Os outros, incluindo eu, afirmavam que, atendendo à alavancagem excessiva no sector privado (nos agregados familiares, instituições financeiras e empresas), seria de esperar uma recessão em forma de U - longa e profunda. Duraria cerca de 24 meses e a conjuntura mundial não se dissociaria da contracção nos EUA.

Actualmente, com 20 meses de recessão nos Estados Unidos - uma recessão que se globalizou no Verão de 2008, com um forte "re-coupling" -, a tese da curva em V e do "decoupling" está completamente descartada. Esta é a pior recessão norte-americana e mundial dos últimos 60 anos. Se a recessão nos EUA terminar em finais deste ano - como parece mais provável -, terá sido três vezes mais longa e cerca de cinco vezes mais profunda - em termos de queda acumulada da produção - do que as duas recessões precedentes.

O actual consenso entre os economistas é de que a recessão já terminou, que os EUA e a economia global regressarão rapidamente ao crescimento e que não há qualquer risco de recaída. Infelizmente, este novo consenso poderá estar tão errado agora como estiveram nos últimos três anos os que sustentavam a hipótese de um cenário de recessão em forma de V.

Os dados provenientes dos Estados Unidos - aumento do desemprego, diminuição do consumo das famílias, produção industrial ainda em declínio e um fraco mercado imobiliário - sugere que a recessão norte-americana ainda não chegou ao fim. Uma análise similar a muitas outras economias avançadas sugere que, tal como nos EUA, o fundo esteja bastante próximo mas não tenha ainda sido atingido. A maioria das economias emergentes poderá estar a retomar a via do crescimento, mas o seu desempenho é ainda bastante inferior ao seu potencial.

Além disso, devido a uma série de razões, o crescimento nas economias avançadas deverá manter-se anémico e bastante abaixo da tendência pelo menos durante um par de anos.
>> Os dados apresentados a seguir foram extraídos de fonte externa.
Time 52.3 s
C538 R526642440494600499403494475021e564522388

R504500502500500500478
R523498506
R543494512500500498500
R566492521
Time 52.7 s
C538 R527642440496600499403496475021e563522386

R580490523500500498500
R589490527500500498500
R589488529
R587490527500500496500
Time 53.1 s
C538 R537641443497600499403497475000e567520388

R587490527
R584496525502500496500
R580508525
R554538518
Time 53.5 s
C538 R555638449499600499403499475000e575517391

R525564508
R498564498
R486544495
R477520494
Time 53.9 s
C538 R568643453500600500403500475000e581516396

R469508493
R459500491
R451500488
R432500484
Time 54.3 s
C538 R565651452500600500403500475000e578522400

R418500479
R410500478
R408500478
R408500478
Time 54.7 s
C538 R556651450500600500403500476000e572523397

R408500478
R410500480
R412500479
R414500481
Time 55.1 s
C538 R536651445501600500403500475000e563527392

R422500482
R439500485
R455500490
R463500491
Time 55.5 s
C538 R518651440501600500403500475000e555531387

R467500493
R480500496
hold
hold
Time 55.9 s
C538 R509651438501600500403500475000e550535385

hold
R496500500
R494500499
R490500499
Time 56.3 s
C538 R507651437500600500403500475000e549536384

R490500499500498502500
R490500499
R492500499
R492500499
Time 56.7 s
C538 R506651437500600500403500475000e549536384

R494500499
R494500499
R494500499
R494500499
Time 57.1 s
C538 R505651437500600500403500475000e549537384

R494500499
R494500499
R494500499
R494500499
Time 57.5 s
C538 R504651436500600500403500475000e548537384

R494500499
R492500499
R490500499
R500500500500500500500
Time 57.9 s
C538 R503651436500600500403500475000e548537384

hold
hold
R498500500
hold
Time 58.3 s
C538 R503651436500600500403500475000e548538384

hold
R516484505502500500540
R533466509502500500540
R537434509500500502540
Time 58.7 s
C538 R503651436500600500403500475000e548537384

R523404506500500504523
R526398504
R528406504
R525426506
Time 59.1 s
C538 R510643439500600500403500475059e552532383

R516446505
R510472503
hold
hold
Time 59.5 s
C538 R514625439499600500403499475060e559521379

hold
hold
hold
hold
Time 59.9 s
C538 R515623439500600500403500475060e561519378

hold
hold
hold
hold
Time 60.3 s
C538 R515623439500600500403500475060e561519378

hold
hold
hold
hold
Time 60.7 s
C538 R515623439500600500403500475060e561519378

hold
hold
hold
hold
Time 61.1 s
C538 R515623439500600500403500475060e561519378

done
A primeira razão é susceptível de dar origem a um abrandamento de longo prazo no crescimento: os agregados familiares precisam de se desendividar e poupar mais, o que provocará uma contracção do consumo durante anos.

Em segundo lugar, o sistema financeiro - tanto os bancos como as instituições não-bancárias - foi severamente abalado. A ausência de um crescimento sólido do crédito penalizará o consumo privado e os gastos em investimento.

Em terceiro lugar, o sector empresarial enfrenta uma saturação da capacidade e é provável que, se o crescimento for anémico e as pressões deflacionistas persistirem, a recuperação da rentabilidade seja débil. Consequentemente, não parece provável que as empresas aumentem os gastos de capital.

Em quarto lugar, a forte alavancagem do sector público, através de grandes défices orçamentais e acumulação de dívida, poderá bloquear uma retoma do investimento privado. Além disso, os efeitos das políticas de estímulo estarão já dissipados em inícios do próximo ano, sendo necessária uma maior procura por parte dos privados para sustentar um crescimento contínuo.

A procura doméstica privada, especialmente o consumo, está actualmente muito débil ou em queda nos países muito gastadores (Estados Unidos, Reino Unido, Espanha, Irlanda, Austrália, Nova Zelândia, etc.), ao passo que não aumenta de forma suficientemente rápida nos países que são muito aforradores (China, Ásia, Alemanha, Japão, etc.) para compensar a redução das suas exportações líquidas. Assim, observamos uma diminuição a nível mundial da procura agregada, induzida pela saturação da capacidade da oferta, o que impedirá uma sólida retoma económica global.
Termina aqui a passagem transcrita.